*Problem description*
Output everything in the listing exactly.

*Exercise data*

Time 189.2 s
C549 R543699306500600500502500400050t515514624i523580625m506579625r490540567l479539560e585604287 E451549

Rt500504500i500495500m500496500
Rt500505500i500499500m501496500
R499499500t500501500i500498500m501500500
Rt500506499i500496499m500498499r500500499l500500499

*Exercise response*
Time 189.2 s
C549 R543699306500600500502500400050t515514624i523580625m506579625r490540567l479539560e585604287 E451549

Rt500504500i500495500m500496500
Rt500505500i500499500m501496500
R499499500t500501500i500498500m501500500
Rt500506499i500496499m500498499r500500499l500500499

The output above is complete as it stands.